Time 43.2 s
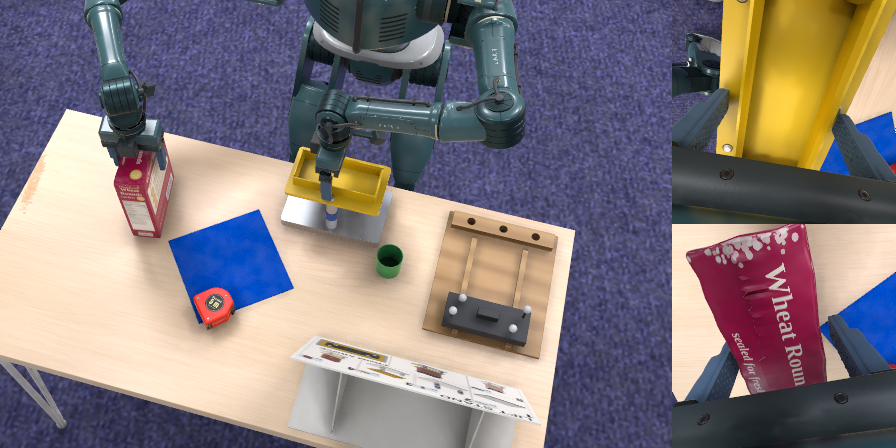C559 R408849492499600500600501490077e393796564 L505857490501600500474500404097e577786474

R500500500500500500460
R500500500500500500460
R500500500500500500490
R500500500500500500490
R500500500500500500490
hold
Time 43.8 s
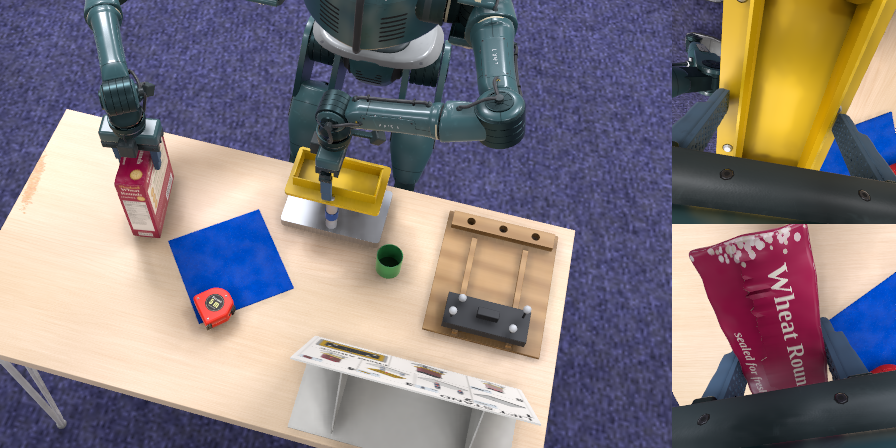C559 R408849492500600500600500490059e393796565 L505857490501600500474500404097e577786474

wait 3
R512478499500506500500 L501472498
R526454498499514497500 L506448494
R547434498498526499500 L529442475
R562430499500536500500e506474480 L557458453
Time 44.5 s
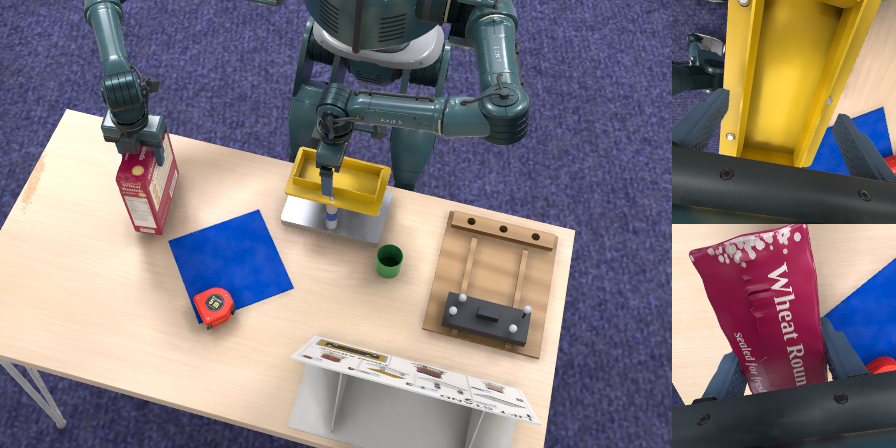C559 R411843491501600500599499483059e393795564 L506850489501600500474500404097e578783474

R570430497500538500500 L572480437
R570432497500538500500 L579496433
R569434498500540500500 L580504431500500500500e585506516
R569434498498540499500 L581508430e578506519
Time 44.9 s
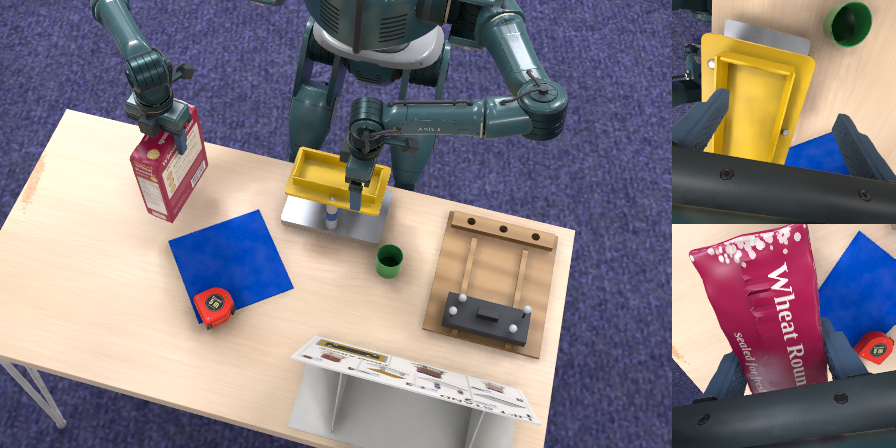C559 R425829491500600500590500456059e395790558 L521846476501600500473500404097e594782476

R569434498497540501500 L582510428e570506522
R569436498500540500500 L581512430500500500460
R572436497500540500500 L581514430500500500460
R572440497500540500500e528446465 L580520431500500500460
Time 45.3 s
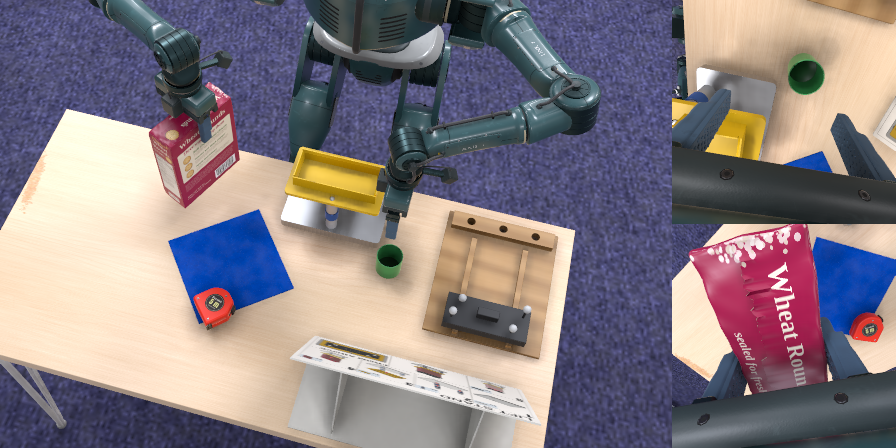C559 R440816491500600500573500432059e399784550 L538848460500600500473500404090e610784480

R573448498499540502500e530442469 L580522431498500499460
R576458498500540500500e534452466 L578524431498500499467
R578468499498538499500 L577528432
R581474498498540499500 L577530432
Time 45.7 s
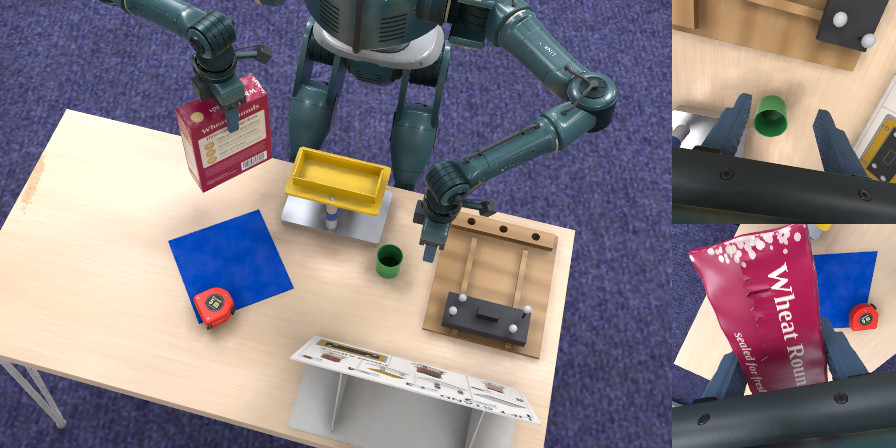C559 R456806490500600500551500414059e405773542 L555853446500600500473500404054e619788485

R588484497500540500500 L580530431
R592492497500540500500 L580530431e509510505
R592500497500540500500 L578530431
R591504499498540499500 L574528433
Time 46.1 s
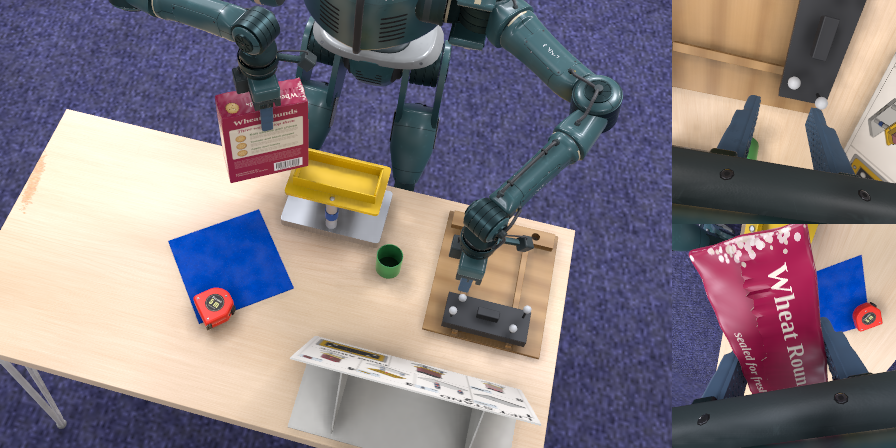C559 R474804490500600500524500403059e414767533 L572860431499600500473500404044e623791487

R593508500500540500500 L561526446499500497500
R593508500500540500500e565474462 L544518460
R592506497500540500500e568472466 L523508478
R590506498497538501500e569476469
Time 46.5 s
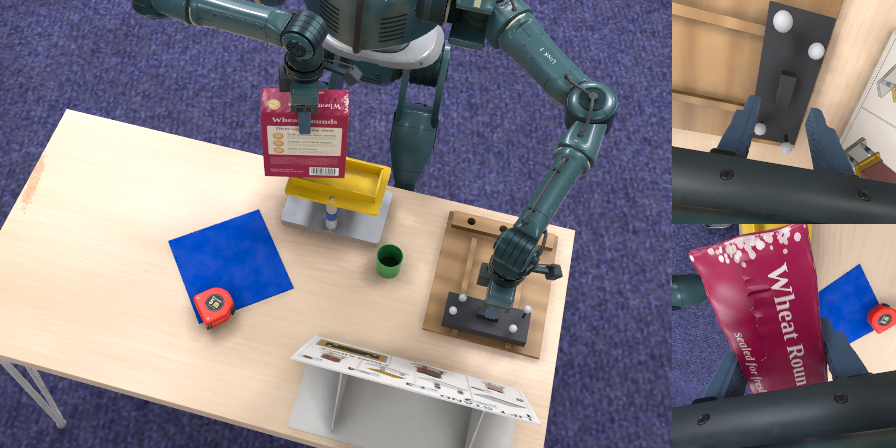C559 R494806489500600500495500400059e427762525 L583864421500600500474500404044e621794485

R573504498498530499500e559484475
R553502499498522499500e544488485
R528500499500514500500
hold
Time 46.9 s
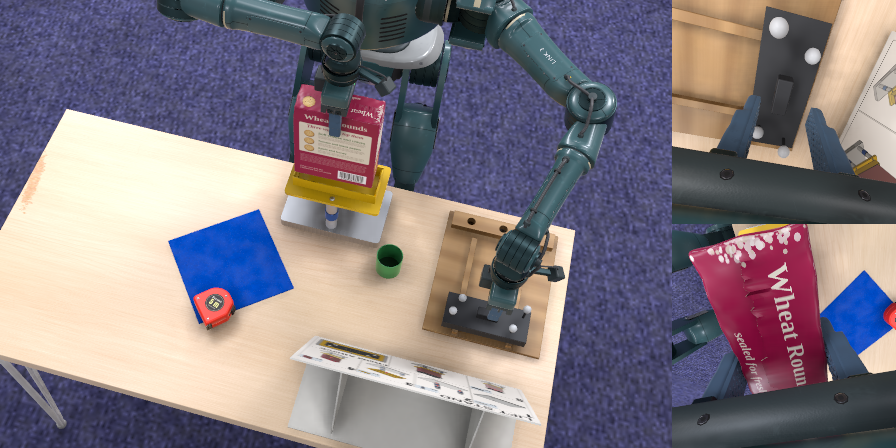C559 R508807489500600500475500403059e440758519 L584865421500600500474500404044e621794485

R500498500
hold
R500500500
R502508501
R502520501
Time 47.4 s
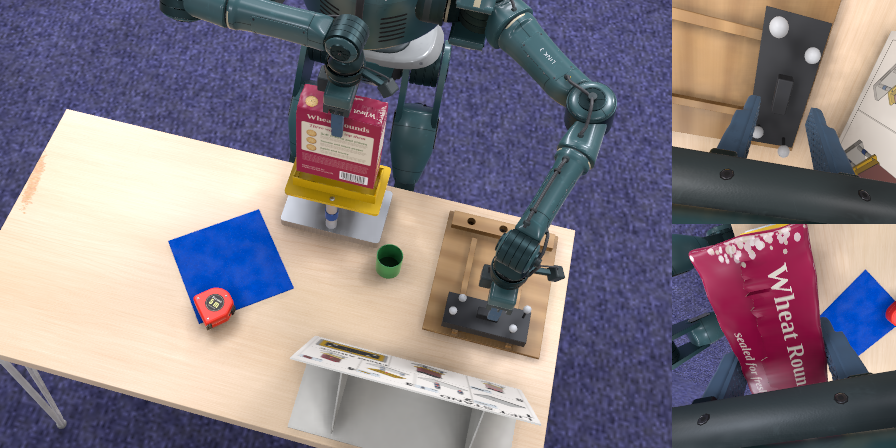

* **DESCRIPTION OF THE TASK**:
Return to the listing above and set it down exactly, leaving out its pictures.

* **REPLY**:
Time 43.2 s
C559 R408849492499600500600501490077e393796564 L505857490501600500474500404097e577786474

R500500500500500500460
R500500500500500500460
R500500500500500500490
R500500500500500500490
R500500500500500500490
hold
Time 43.8 s
C559 R408849492500600500600500490059e393796565 L505857490501600500474500404097e577786474

wait 3
R512478499500506500500 L501472498
R526454498499514497500 L506448494
R547434498498526499500 L529442475
R562430499500536500500e506474480 L557458453
Time 44.5 s
C559 R411843491501600500599499483059e393795564 L506850489501600500474500404097e578783474

R570430497500538500500 L572480437
R570432497500538500500 L579496433
R569434498500540500500 L580504431500500500500e585506516
R569434498498540499500 L581508430e578506519
Time 44.9 s
C559 R425829491500600500590500456059e395790558 L521846476501600500473500404097e594782476

R569434498497540501500 L582510428e570506522
R569436498500540500500 L581512430500500500460
R572436497500540500500 L581514430500500500460
R572440497500540500500e528446465 L580520431500500500460
Time 45.3 s
C559 R440816491500600500573500432059e399784550 L538848460500600500473500404090e610784480

R573448498499540502500e530442469 L580522431498500499460
R576458498500540500500e534452466 L578524431498500499467
R578468499498538499500 L577528432
R581474498498540499500 L577530432
Time 45.7 s
C559 R456806490500600500551500414059e405773542 L555853446500600500473500404054e619788485

R588484497500540500500 L580530431
R592492497500540500500 L580530431e509510505
R592500497500540500500 L578530431
R591504499498540499500 L574528433
Time 46.1 s
C559 R474804490500600500524500403059e414767533 L572860431499600500473500404044e623791487

R593508500500540500500 L561526446499500497500
R593508500500540500500e565474462 L544518460
R592506497500540500500e568472466 L523508478
R590506498497538501500e569476469
Time 46.5 s
C559 R494806489500600500495500400059e427762525 L583864421500600500474500404044e621794485

R573504498498530499500e559484475
R553502499498522499500e544488485
R528500499500514500500
hold
Time 46.9 s
C559 R508807489500600500475500403059e440758519 L584865421500600500474500404044e621794485

R500498500
hold
R500500500
R502508501
R502520501
Time 47.4 s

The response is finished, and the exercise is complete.